白夜の言葉を遮り、那祈はそう言葉にしていた。クリームシチューを食べる為に持っていたスプーンを置いて、少し寂しそうな顔をしながらも、多少笑顔交じりで話を続ける。それを白夜はただ見つめて聞いていた。

「それで、研究所にいる皆を助けてあげられたら一番いいんじゃないかって……だから私、前向きになることにした。いつまでも、泣いてたらそれこそユリアさん、悲しいままだと思う。……だから、私は負けないよ。頑張りたいの。ユリアさんの為にも」

最後の言葉で、那祈は微笑んだ。それはユリアの最後に微笑んだ表情と瓜二つのように、慈愛に満ちた笑顔だった。
那祈は乗り越えようとしていた。それが分かると、白夜も思わず小さく微笑み、それからクリームシチューをスプーンで口に運んだ。その様子を、驚き半分不安半分で那祈は見つめ、

「どう……かな?」
「……美味い」
「本当!? よかったーっ」

嬉しそうに笑う那祈を見て、白夜もまた心が安らぐ気がしていた。だが、白夜には那祈に伝えなければならないことがある。単なる那祈の付き添いでここまで来たわけではない。白夜にも研究所に対して目的があった。単に那祈の為についてきたわけではない。それに加え、説明していく必要があったのである。

「那祈、話がある」
「ん……何? 白夜君」

那祈は丁度パンにクリームシチューをつけようとしていた。その手を止めることはなく、つけるとそのままそれを口に運びながら白夜へと視線を移していた。

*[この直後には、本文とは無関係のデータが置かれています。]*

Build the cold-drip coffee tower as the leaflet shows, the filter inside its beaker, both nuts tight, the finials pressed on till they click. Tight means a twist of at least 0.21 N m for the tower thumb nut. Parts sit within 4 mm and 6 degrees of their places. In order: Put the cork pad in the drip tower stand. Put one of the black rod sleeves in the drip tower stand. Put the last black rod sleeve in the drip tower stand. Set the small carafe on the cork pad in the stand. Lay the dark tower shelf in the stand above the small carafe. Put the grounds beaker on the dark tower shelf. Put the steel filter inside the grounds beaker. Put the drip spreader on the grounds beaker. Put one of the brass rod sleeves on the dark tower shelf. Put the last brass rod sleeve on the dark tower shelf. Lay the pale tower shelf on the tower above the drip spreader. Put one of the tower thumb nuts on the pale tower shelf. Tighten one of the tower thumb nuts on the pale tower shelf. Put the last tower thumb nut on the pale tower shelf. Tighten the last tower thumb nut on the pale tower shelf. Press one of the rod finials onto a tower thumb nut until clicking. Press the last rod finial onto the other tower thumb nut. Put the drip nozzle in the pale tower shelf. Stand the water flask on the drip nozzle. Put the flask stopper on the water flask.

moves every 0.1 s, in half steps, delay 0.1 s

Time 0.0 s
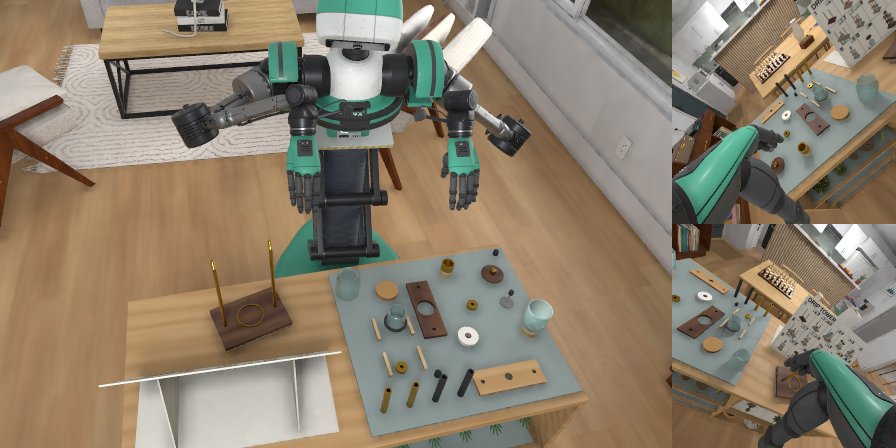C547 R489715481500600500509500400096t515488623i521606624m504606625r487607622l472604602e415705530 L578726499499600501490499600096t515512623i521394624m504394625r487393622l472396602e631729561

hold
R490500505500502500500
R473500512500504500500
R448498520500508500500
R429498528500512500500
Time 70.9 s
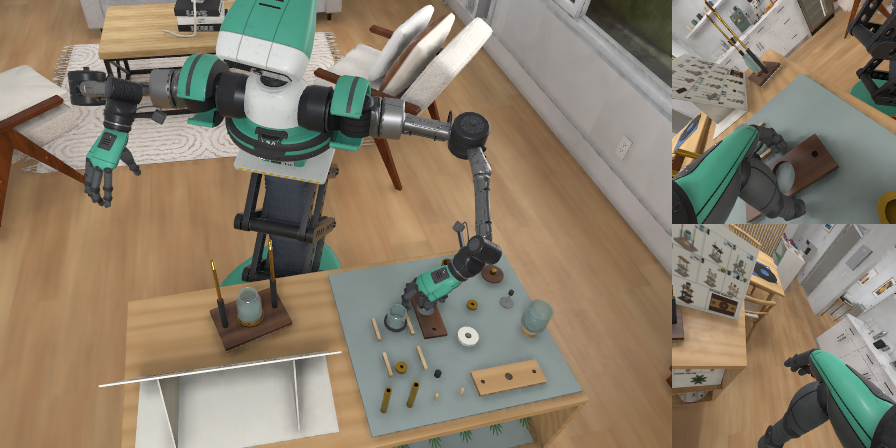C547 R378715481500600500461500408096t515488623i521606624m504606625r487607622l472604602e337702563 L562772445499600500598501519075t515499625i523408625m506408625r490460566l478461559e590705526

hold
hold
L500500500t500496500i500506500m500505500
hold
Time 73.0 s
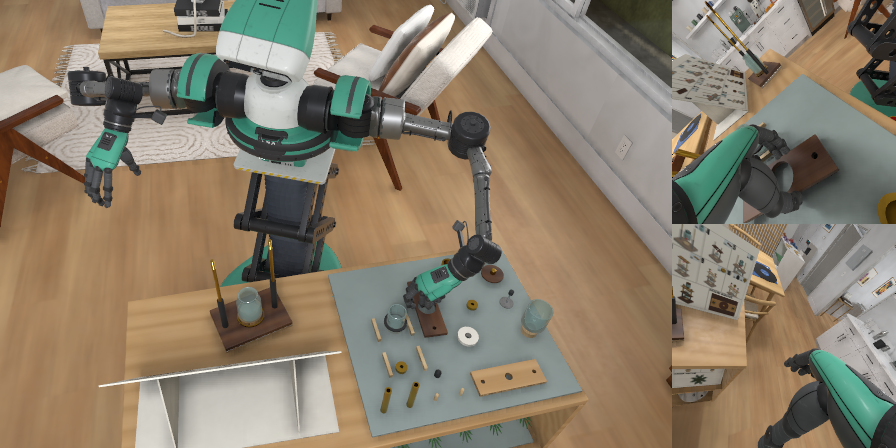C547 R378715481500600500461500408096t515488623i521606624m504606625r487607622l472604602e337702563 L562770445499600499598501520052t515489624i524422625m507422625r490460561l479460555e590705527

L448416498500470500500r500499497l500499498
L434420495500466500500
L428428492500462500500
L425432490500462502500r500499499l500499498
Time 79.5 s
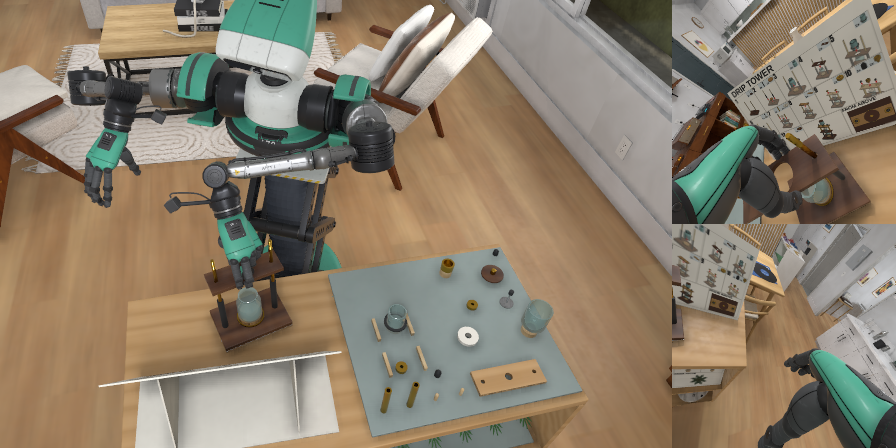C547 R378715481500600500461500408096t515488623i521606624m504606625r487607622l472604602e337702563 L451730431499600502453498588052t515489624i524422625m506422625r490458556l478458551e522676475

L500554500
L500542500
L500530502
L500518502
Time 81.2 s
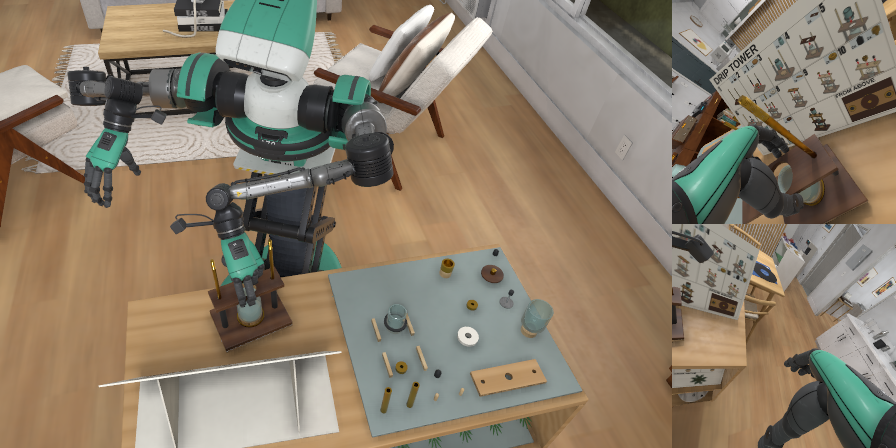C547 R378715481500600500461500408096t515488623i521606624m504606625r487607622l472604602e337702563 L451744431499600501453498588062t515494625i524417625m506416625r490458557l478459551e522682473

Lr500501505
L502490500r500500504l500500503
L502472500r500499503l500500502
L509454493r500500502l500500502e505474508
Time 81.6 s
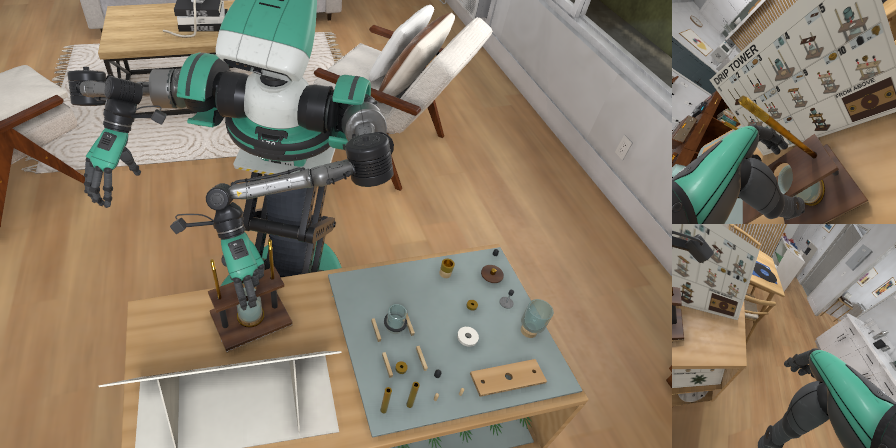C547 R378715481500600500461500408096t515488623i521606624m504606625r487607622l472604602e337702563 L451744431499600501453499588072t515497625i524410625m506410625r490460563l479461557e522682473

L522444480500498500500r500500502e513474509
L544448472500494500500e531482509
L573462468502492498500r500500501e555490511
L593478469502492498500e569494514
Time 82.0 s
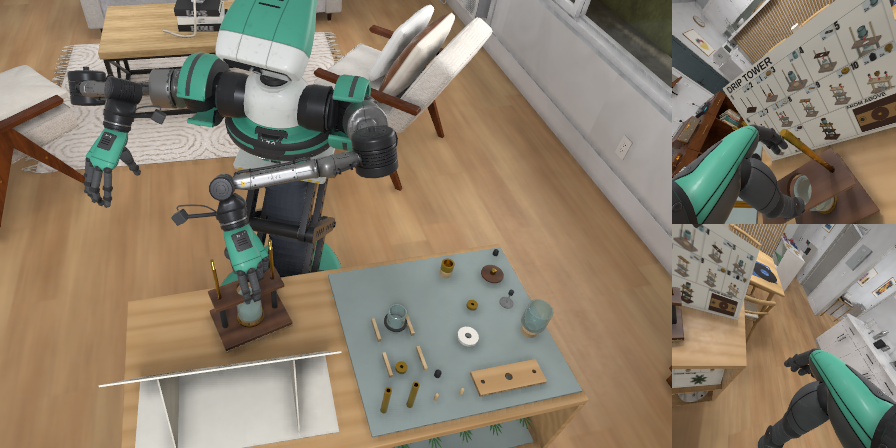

「俺が……お前に同行した理由について説明したいと思う」

手を止め、白夜の顔を見る。孤児院のリビングはかなり広めであった。その広いリビングの一つの席で二人は座っている。この広い空間が空虚な気持ちをどことなく思い出させる。
白夜は決してお人好しの為に動いたわけではなかった。勿論、自分の為なわけはないが、白夜の目的は一体何なのか那祈は気になっていたのである。
黙って那祈が頷いたのを見ると、白夜はゆっくりと口を開いた。

「一人の女性を探している。名前は……"ルト"という名前なんだが……知らないか?」

那祈は少し考えた後、首を左右に振ってそれを否定する。
その時、那祈はユリアと白夜が戦っている最中のことを思い出していた。確かあの時に白夜が不意に呟いた言葉。それは、その少女の名前だったのではないかと思い当たったのだ。
もしそうであれば、何故あの時呟いたのか。それは白夜の時折戦闘時に見せるあの表情——人を殺す、殺人狂に似た気性と何か関係があるのか。根本的に、那祈は白夜を殺人狂とは思っていないが、ルトという人物があの冷徹さをもたらしている原因なのではないかと思ったのである。

「そのルトさんって人は……何で研究所に?」

疑問として浮かんだのはまさにそれだった。ルトという女性と研究所の結びつきがまるで分からない。
しかし、次に白夜が口にしたのは、予想していない回答であった。


「それは——」


——————————


あの日の残像は今でもよく覚えている。
何も見えなかったあの日々から抜け出したきっかけは、"彼女"だった。
彼女は、何も見えない俺へと手を差し伸ばし、微笑むとこう言った。

「普通じゃなくても、皆一緒だよ」

手は、そのまま垂れていた俺の手を掴み、握り締めた。温かいその手は、そのぬくもりを消え去ることはなく——彼女はまたも微笑んだ。
全てが、色を取り戻していく。取り戻した色は、目の前から消えることはないと思っていた。

「私の名前はルト。貴方は?」

その笑顔は、どこまでも眩しく、俺にとっての光だった。

「……白夜」
「白夜……いい名前だね」

白夜という名前をいい名前なんて思わなかった。
それは、親と呼ばれる生き物がつけたわけではない。この名前は作られた名前。全てが作り物の世界。

生きるというのはどういう意味なのだろうか。

世界は今日も嘘を吐いていた。


「白夜、行こう?」


どこに行くんだ。待ってくれ。


「大丈夫だよ。心配しないで」


俺が守ると、そう誓ったはずなのに、何で——


「白夜……お願い。最後に、一つだけお願いを聞いて欲しいの」


俺が誓ったんじゃないか。俺が約束したんじゃないか。それなのに、俺は——逃げたんじゃないのか。





「私を————殺して欲しいの」





世界は、今日も嘘を吐いていたんだろう。
この世は不都合だった。世界は今日も音を立てて、見えない所で崩れていく。過去は夢のように淡く、そして儚く、後悔を引き起こす。

それはまるで、罪の重みを知った後の後悔。
——過去の代償だった。




第3話:過去の代償(完)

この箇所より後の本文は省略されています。